Detailed description

Picture "Untitled (Be Mine)" (1987), framed

The American artist Keith Haring is considered a significant pop artist of the 1980s. In addition to his often politically charged works of art, he also emphasised the importance of conveying love and kindness.

The embracing figures are intentionally kept gender-neutral by Haring. With this choice, he aimed to express that love knows no boundaries.

Reproduction on high-quality 250g digital paper produced in Germany. Framed in a black solid wood frame, bevel cut passe-partout, glazed. Size approx. 62 x 62 cm. © Keith Haring Foundation. www.haring.com Licensed by Artestar New York. Published by King & McGaw. Printed in the UK.

About Keith Haring

1958-1990

In New York City in the 1980s, an art movement emerged from the obscurity that continues to inspire young artists today with its anarchic character and memorable visual language: With Keith Haring's graffiti, street art was born and his unmistakable figures became part of mass culture.

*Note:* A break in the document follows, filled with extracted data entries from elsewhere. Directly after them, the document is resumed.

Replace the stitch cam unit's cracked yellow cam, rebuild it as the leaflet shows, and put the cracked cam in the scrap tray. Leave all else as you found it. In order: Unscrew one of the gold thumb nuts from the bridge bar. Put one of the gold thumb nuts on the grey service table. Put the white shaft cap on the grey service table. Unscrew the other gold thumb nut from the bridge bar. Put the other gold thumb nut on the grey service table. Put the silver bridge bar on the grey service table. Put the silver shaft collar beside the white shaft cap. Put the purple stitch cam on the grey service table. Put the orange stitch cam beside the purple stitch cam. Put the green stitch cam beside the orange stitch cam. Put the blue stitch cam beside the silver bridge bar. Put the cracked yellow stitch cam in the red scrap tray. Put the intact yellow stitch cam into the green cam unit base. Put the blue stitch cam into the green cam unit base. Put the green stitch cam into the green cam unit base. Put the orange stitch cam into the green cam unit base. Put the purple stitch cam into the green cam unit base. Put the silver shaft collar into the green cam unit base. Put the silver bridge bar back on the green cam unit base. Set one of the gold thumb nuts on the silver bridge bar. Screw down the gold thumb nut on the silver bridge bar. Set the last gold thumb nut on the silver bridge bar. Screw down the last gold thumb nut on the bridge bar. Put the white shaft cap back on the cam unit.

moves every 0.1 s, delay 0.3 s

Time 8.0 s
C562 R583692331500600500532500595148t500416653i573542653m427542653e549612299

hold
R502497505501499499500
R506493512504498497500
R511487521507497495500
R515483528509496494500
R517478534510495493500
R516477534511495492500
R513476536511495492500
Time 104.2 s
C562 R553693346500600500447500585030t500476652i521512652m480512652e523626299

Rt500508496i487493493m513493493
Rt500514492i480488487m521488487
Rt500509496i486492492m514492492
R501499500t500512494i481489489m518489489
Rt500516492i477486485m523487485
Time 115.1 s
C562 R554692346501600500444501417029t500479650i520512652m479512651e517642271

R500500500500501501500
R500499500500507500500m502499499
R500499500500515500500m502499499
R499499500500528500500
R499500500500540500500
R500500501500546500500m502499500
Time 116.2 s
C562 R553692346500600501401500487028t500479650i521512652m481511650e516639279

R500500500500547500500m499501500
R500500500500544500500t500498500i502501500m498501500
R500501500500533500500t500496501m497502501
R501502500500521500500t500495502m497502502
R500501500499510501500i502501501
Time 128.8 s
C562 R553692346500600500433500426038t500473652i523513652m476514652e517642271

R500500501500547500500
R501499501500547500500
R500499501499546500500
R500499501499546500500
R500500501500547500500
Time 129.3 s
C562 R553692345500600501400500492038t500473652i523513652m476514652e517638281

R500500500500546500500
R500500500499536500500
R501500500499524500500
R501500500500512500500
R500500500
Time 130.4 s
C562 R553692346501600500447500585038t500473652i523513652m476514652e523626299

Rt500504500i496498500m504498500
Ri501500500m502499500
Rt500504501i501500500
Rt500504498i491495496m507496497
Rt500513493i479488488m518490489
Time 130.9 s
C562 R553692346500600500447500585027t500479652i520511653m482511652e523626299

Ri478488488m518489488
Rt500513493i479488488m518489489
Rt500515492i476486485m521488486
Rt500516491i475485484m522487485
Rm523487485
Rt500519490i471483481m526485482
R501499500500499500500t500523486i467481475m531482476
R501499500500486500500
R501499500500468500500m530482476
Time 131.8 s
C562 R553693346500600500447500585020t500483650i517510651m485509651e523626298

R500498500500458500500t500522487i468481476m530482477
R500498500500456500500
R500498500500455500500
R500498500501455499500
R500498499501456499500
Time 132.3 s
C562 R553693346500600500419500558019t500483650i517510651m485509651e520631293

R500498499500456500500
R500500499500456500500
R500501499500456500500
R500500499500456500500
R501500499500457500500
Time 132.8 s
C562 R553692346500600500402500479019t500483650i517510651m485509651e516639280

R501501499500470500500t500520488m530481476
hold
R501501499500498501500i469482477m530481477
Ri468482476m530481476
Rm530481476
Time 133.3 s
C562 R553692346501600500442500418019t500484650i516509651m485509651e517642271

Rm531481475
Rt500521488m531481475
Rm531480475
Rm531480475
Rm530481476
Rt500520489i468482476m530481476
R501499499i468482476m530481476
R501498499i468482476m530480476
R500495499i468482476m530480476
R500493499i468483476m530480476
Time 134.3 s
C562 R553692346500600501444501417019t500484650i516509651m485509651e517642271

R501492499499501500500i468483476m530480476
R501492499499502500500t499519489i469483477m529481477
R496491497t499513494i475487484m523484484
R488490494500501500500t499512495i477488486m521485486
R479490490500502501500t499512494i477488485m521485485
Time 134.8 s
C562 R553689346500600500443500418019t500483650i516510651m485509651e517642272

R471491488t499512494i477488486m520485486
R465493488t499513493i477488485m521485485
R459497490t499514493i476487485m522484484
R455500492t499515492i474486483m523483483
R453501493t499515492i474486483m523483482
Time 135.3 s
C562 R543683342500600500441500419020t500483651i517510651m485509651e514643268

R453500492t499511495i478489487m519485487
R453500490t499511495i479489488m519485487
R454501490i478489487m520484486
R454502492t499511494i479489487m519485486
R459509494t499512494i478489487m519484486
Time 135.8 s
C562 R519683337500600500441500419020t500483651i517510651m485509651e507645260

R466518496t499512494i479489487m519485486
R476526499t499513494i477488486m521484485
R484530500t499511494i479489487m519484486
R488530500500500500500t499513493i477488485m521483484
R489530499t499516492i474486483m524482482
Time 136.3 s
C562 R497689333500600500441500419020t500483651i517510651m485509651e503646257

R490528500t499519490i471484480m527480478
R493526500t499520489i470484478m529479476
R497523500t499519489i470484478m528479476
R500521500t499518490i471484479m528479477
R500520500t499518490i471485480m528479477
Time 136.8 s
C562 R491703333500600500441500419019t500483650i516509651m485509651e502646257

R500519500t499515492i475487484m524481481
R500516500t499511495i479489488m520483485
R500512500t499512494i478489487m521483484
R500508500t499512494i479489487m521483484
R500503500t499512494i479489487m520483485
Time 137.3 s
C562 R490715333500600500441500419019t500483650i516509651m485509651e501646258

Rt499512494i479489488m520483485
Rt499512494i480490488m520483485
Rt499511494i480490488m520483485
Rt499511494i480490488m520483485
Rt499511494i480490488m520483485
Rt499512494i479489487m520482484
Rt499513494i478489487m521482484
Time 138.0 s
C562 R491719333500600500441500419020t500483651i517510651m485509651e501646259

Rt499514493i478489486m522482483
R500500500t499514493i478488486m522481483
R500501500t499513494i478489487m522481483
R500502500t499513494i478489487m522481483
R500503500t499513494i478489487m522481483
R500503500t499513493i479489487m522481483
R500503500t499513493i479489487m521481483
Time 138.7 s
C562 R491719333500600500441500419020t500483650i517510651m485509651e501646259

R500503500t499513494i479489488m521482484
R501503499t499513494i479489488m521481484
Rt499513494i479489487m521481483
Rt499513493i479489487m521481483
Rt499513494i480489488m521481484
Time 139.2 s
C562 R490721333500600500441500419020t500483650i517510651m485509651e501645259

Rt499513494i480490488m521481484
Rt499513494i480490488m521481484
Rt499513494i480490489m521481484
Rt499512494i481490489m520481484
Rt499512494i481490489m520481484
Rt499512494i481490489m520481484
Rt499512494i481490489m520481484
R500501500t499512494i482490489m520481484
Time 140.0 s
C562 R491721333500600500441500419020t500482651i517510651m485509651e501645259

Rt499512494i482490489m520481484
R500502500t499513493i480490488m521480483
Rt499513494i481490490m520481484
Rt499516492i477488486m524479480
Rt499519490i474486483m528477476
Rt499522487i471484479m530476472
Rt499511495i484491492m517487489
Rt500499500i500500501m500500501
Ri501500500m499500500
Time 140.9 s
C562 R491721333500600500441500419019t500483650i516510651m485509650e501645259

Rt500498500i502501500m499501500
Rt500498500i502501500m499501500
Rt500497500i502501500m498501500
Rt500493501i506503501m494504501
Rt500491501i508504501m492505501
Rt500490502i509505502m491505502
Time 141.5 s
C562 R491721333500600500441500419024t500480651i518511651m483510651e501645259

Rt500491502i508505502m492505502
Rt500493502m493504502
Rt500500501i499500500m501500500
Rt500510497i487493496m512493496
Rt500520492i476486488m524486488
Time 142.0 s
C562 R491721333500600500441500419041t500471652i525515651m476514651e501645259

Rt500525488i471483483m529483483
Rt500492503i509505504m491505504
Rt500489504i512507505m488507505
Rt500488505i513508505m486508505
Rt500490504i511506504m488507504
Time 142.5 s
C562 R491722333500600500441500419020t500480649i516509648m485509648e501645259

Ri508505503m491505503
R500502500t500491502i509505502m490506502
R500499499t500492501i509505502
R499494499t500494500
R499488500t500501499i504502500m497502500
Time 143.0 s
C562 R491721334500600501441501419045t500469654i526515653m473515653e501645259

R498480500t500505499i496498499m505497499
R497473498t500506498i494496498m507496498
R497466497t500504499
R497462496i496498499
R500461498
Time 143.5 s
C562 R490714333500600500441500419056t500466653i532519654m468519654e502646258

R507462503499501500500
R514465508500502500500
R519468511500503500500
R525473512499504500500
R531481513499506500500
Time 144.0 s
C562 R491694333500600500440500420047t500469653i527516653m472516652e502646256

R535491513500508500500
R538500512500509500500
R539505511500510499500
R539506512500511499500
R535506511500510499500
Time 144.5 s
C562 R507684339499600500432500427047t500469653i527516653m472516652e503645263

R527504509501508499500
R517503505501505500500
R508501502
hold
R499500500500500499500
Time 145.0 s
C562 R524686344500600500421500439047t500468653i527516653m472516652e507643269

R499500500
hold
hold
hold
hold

Graffiti is the colourful symbolic painting of public outdoor spaces, which today is part of our daily lives and often considered a nuisance. Already in the 1970s, young people sprayed words, logos and thickly outlined comic-like figures on the walls of New York subway stations to express their social protest.

Keith Haring, born in 1958 in Kutztown, Pennsylvania, could identify "with the style, taste and colour" of these artists. In 1981, he began his graffiti work in the New York underground after studying art at the School of Visual Arts in New York and Pittsburgh in the late 1970s. He was therefore not one of those artists who started as a street artist and then was discovered, he rather used the streets as a canvas as a trained painter.

He shared his penchant for evenly filling the picture surface with rapport-like sequences of figures with his role models from American abstract expressionism. After his appearance at the documenta in Kassel in 1982, he became friends and collaborated with the Pop artist Andy Warhol.

Keith Haring commercialised his style in his Pop Shop, which opened in 1988. There he primarily sold his motif of the agile "Radiant Child" baby figure radiating joie de vivre and optimism as T-shirt prints. He also used his artistic success to push through unusual concepts.

Keith Haring had been infected with immunodeficiency AIDS and drew attention to this disease in numerous campaigns. Keith Haring died of AIDS-related complications at the age of 31.